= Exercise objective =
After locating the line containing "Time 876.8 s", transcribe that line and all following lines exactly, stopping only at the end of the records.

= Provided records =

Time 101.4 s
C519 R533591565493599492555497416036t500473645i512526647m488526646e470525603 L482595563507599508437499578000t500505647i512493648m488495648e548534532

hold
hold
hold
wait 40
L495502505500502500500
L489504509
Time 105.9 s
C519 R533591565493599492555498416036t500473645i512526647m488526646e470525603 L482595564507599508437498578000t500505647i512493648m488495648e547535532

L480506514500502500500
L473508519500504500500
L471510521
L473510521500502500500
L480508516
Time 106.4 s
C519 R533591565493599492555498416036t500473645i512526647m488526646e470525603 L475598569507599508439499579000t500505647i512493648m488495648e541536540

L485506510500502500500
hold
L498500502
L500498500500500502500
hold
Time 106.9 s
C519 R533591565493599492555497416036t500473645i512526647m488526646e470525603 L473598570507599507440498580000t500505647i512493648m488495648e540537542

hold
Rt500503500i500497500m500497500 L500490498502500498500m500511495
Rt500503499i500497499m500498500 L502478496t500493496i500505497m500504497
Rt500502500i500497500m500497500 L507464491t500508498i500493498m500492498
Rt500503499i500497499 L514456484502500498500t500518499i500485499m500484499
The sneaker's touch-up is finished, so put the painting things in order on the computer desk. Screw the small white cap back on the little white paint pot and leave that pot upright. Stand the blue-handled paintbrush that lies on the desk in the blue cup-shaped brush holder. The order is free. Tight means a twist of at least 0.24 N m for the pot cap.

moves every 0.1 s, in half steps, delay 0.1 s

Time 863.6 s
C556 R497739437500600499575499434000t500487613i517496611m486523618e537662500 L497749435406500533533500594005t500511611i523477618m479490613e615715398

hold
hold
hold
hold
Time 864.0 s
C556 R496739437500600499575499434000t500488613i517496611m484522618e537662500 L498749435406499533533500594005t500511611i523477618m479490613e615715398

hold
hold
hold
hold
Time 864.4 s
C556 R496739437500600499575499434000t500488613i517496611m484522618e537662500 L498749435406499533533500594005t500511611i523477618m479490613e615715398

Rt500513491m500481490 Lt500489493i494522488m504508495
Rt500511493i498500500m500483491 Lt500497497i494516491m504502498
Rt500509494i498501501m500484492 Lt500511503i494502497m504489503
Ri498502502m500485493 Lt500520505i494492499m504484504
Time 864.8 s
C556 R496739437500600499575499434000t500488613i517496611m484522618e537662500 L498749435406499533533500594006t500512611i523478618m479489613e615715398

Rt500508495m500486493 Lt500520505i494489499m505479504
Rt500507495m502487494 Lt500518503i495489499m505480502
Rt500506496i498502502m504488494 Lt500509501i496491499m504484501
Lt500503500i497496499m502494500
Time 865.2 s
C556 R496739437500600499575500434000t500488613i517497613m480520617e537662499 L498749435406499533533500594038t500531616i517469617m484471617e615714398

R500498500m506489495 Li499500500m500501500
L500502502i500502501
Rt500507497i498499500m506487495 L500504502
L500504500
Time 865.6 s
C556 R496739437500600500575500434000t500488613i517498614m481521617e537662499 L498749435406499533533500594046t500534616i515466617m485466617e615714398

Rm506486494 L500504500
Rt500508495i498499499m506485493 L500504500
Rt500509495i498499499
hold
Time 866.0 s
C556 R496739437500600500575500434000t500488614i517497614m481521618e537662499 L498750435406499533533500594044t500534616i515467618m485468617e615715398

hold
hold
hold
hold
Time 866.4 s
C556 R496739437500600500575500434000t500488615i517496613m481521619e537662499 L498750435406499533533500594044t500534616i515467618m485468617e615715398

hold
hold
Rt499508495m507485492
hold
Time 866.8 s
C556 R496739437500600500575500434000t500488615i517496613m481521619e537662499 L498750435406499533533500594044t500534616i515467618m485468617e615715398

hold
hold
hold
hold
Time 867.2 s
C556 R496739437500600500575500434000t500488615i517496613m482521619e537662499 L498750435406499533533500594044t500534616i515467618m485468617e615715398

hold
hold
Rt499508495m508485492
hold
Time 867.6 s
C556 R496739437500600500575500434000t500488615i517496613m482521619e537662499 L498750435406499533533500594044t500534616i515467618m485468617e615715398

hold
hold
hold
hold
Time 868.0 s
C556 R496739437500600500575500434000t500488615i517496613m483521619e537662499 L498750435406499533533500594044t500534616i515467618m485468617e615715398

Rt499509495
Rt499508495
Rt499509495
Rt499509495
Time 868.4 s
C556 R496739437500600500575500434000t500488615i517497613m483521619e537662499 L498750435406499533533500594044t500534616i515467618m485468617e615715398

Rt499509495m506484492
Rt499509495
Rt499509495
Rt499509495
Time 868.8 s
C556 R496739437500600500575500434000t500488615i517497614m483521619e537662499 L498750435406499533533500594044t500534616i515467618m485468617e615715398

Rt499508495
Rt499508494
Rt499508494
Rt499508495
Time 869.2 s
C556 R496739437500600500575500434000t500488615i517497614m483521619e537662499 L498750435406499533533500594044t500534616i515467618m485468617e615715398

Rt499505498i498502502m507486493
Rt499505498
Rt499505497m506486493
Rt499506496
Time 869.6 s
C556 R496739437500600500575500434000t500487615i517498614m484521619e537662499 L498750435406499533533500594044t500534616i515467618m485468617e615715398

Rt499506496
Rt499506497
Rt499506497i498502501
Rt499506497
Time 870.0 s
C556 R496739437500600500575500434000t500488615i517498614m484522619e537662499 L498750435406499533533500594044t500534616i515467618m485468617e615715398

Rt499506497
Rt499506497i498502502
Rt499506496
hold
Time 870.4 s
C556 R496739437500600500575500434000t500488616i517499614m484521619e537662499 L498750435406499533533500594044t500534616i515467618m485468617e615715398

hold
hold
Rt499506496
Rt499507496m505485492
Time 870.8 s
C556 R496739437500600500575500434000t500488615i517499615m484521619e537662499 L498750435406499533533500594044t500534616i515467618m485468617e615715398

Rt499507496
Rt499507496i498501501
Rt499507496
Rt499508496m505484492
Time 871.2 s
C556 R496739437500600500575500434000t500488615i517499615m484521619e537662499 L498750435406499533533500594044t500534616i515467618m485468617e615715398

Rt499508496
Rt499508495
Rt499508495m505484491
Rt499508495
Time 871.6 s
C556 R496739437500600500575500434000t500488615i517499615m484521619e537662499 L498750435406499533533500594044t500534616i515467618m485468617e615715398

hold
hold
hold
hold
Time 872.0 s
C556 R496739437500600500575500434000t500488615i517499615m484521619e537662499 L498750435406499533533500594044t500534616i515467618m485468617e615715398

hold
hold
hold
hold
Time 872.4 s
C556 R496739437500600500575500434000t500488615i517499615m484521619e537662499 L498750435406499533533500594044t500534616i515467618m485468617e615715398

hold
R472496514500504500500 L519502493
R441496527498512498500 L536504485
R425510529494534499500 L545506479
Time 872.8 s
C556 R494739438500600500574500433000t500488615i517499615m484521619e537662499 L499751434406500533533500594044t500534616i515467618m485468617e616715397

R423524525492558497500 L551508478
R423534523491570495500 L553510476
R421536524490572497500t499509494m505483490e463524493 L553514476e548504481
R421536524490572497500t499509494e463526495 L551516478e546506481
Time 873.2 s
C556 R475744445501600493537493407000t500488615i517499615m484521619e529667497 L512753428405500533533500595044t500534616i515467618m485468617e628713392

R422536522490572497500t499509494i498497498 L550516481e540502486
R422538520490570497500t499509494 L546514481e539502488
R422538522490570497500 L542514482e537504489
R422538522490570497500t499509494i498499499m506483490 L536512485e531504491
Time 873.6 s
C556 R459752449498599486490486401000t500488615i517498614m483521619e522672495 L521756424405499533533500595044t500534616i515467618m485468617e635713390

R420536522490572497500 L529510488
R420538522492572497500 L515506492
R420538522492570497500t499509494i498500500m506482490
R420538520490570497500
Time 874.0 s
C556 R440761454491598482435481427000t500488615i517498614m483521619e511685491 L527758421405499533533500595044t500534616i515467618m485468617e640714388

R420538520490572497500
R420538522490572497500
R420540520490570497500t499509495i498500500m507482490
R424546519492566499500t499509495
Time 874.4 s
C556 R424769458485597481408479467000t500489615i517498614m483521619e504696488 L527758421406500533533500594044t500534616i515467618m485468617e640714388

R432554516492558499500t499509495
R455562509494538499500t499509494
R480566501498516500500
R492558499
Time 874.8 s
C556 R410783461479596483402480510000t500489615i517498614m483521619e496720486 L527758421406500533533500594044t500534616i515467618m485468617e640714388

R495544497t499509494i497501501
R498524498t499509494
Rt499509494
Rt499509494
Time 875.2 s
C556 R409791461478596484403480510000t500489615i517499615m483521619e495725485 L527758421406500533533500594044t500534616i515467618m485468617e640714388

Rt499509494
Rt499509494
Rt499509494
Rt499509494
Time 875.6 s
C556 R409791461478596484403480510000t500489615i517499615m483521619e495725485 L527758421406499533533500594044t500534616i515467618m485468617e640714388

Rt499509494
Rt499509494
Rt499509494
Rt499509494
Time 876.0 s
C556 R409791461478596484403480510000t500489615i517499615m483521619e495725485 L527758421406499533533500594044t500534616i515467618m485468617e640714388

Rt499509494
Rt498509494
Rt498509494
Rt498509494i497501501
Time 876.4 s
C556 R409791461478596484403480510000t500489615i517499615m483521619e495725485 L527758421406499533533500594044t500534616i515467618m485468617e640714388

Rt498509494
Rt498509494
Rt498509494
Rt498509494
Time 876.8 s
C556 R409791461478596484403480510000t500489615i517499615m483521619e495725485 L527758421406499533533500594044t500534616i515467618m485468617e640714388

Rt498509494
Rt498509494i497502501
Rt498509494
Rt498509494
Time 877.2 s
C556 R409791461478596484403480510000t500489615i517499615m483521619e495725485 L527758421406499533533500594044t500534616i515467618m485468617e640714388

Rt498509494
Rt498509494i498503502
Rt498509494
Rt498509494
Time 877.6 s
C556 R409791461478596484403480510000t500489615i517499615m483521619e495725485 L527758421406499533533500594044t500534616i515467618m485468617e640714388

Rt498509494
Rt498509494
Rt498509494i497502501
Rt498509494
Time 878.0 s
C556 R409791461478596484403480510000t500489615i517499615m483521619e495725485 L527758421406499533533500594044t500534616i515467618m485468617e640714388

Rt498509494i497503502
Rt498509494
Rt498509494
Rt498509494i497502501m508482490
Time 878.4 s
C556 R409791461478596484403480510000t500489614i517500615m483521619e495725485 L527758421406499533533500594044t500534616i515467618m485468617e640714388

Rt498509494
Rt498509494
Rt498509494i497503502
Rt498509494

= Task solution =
Time 876.8 s
C556 R409791461478596484403480510000t500489615i517499615m483521619e495725485 L527758421406499533533500594044t500534616i515467618m485468617e640714388

Rt498509494
Rt498509494i497502501
Rt498509494
Rt498509494
Time 877.2 s
C556 R409791461478596484403480510000t500489615i517499615m483521619e495725485 L527758421406499533533500594044t500534616i515467618m485468617e640714388

Rt498509494
Rt498509494i498503502
Rt498509494
Rt498509494
Time 877.6 s
C556 R409791461478596484403480510000t500489615i517499615m483521619e495725485 L527758421406499533533500594044t500534616i515467618m485468617e640714388

Rt498509494
Rt498509494
Rt498509494i497502501
Rt498509494
Time 878.0 s
C556 R409791461478596484403480510000t500489615i517499615m483521619e495725485 L527758421406499533533500594044t500534616i515467618m485468617e640714388

Rt498509494i497503502
Rt498509494
Rt498509494
Rt498509494i497502501m508482490
Time 878.4 s
C556 R409791461478596484403480510000t500489614i517500615m483521619e495725485 L527758421406499533533500594044t500534616i515467618m485468617e640714388

Rt498509494
Rt498509494
Rt498509494i497503502
Rt498509494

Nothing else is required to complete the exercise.